Doublets in PIE

From: Piotr Gasiorowski
Message: 5746
Date: 2001-01-24

OK, why don't we look under the carpet and examine a few of these "doublets"? Perhaps we could find an explanation for their occurrence in PIE or at least speculate about it. I could imagine a few reasons why such root constellations exist.
 
First possibility (already discussed ad nauseam): purely accidental homophony or near-homophony. Hardly exciting but common.
 
Second possibility: onomatopoeia, phonetic iconicity and synaesthesia. It has been argued that some articulatory gesture sequences may symbolise different kinds of movement. If P = labial, T = coronal and K = dorsal, then T-K is often associated with touching or pointing (Latin tango, digitus, French toucher < popular Latin *toccare, Polish tykac', Greek deiknumi, ... -- all historically unrelated but semantically close; cf. even that crazy Proto-World reconstruction *dik- 'finger', supported by lookalikes from many families); T-P has to do with tapping, stamping, etc.; and K-P with restraining or holding something (PIE *gHebH- [Latin "have", English "give"], *kap- [Latin "capture", English "have"], various kup-, kub- etc. roots for 'container'). A warning is in order here. Semantics is an extremely delicate business, and it's easy to get entrapped in circular argumentation. English keep could be used as a strikingly apt example of K-P, but its modern meaning is a recent affair. In OE and ME ce:pan/keepen meant more or less 'care, heed, notice'. The Modern English meaning has developed via 'observe, maintain' on the one hand, and 'seize, avail oneself (of sth desired)' on the other -- a wide range of meanings evolving simultaneously.

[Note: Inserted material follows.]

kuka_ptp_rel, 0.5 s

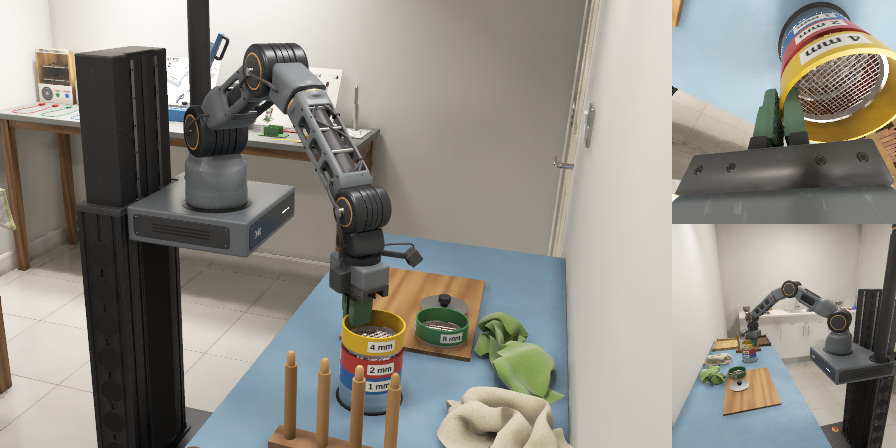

Do we have a right to select only the one that fits our theory and dismiss the rest as "peripheral"?
 
Third possibility: borrowing into PIE from related but different non-IE sources at an early date. An attractive solution at times, but always hard to justify unless the source(s) can be identified with some confidence.
 
Fourth possibility: "real" PIE was no doubt an ordinary messy language with a lot of dialectal variation and interdialectal diffusion. There are in any language and at any time irregular processes producing sporadic variation that cannot be captured in terms of sound laws. Nothing to worry about as long as we don't admit a greater amount of such irregularity than could be realistically expected. If there is too much of it, we should start suspecting that we're missing a hidden generalisation (like the laws of Grassmann and Verner).
 
Fifth and last possibility -- the most exciting one, perhaps, from the point of view of the historical phonologist. (Some of?) the doublets can be related to each other via internal reconstruction. This would mean doing for PIE what Verner did for Proto-Germanic and Grassmann for Greek and Indic. Their job was made easier because they could verify their findings using data from the remaining IE branches (e.g. Vedic accent for Verner's Law). It isn't clear what, if any, external evidence is acceptable for PIE.
 
So what about a few doublets to analyse, Miguel? do you happen to have a list?
 
Piotr
 
 
 
----- Original Message -----
From: Miguel Carrasquer Vidal
To: cybalist@egroups.com
Sent: Wednesday, January 24, 2001 1:20 AM
Subject: Re: [tied] Re: Ford -furta- fare

The "doublets", which, even if we don't "allow" them, are still there [look under the carpet!], explain the curious fact that sometimes both proposals overlap semantically, but not, strictly, phonetically.  What the significance, if any, is of this, I couldn't say.  The only thing that seems obvious is that if Nostratic exists, the exact sound correspondences (as yet unknown) will hardly be as simple as, say, Bomhard's PIE ~ PAA *t ~ *t, *d ~ *t', *dh ~ *d.  That just may be correct as a Grimmian first approximation, but there's a whole lot of Verner still required.